1 Einleitung: Diese Einleitung stellt die berufliche Motivation des Autors dar, die Lücke in der Literatur bezüglich der Erwartungen von Klienten an die psychosoziale Betreuung zu schließen.
2 Grundlagen, Begriffsdefinition: In diesem Kapitel werden grundlegende Begriffe der Suchterkrankung aus medizinischer und sozialarbeiterischer Sicht erörtert sowie Konzepte wie Bedürfnisse und Erwartungen erläutert.
3 Substitution: Hier wird das Konzept der Substitutionsbehandlung, deren historische Entwicklung, Ziele sowie die aktuelle Rechtslage in Österreich detailliert beschrieben.
4 Die Psychosoziale Beratung und Betreuung: Dieses umfangreiche Kapitel erläutert die verschiedenen Facetten, Kompetenzen und Aufgabenfelder, die eine psychosoziale Beratung im Kontext der Suchtarbeit ausmachen.
5 Empirischer Teil: Die Methodik der Studie, insbesondere die Durchführung und Auswertung narrativer Interviews mit elf Klienten in Kärnten, wird in diesem Abschnitt beschrieben.
6 Interviews: In diesem Kapitel werden die Ergebnisse der Einzelinterviews dargelegt und zusammengeführt, um die spezifischen Erwartungen der Klienten aufzuzeigen.
7. Schlussfolgerungen, Resümee: Der Autor fasst die Ergebnisse zusammen und diskutiert die Bedeutung einer personenzentrierten, bedürfnisorientierten psychosozialen Betreuung in der Substitutionsbehandlung.

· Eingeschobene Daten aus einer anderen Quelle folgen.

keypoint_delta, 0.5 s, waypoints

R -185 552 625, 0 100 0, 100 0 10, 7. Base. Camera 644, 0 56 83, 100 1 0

Psychosoziale Betreuung, Substitution, Drogenabhängigkeit, Sucht, Klienten, Erwartungen, Soziale Arbeit, Motivierende Gesprächsführung, Empowerment, Substitutionsprogramm, Kärnten, Suchtberatung, Ressourcenorientierung, Beziehungsarbeit, Lebensqualität
Die Studie untersucht die Psychosoziale Beratung und Betreuung (PSB) im Kontext der Substitutionsbehandlung in Kärnten und analysiert die spezifischen Erwartungen der betroffenen Menschen an diese Betreuungsform.
Die Arbeit behandelt die medizinischen und rechtlichen Grundlagen der Substitution, Konzepte der psychosozialen Beratung wie das Empowerment, sowie die praktischen Erfordernisse in der Arbeit mit drogenabhängigen Menschen.
Das Ziel ist es, herauszufinden, welche Erwartungen Substitutionspatienten an die psychosoziale Betreuung haben und ob diese mit den vorhandenen Angeboten sowie theoretischen Standards korrespondieren.
Der Autor führte elf narrative Interviews mit Klienten in Klagenfurt und Villach durch, die anschließend mittels qualitativer Inhaltsanalyse ausgewertet wurden.
Der Hauptteil gliedert sich in eine theoretische Aufarbeitung von Sucht- und Beratungskonzepten sowie eine empirische Untersuchung, die Einblicke in die Lebenswelten der Betroffenen gibt.
Wichtige Begriffe sind unter anderem Psychosoziale Betreuung, Substitution, Drogenabhängigkeit, Klientenerwartungen, Soziale Arbeit und Motivierende Gesprächsführung.
Die befragten Klienten äußern häufig das Bedürfnis nach praktischer Begleitung zu Ämtern und Behörden, da sie diese Prozesse oft als emotional belastend empfinden und sich Unterstützung bei der Bewältigung von Alltagshürden wünschen.
Viele der befragten Klienten wünschen sich eine stärkere Kontrolle des Beikonsums, da sie dies als hilfreiche Unterstützung wahrnehmen, um ihre eigene Zielerreichung im Substitutionsprogramm zu stützen.
Die Interviews zeigen, dass ein respektvoller, nicht von oben herab geführter Umgang eine grundlegende Voraussetzung für die Annahme von Beratungsangeboten ist, da sich viele Klienten im Alltag durch gesellschaftliche Stigmatisierung abgewertet fühlen.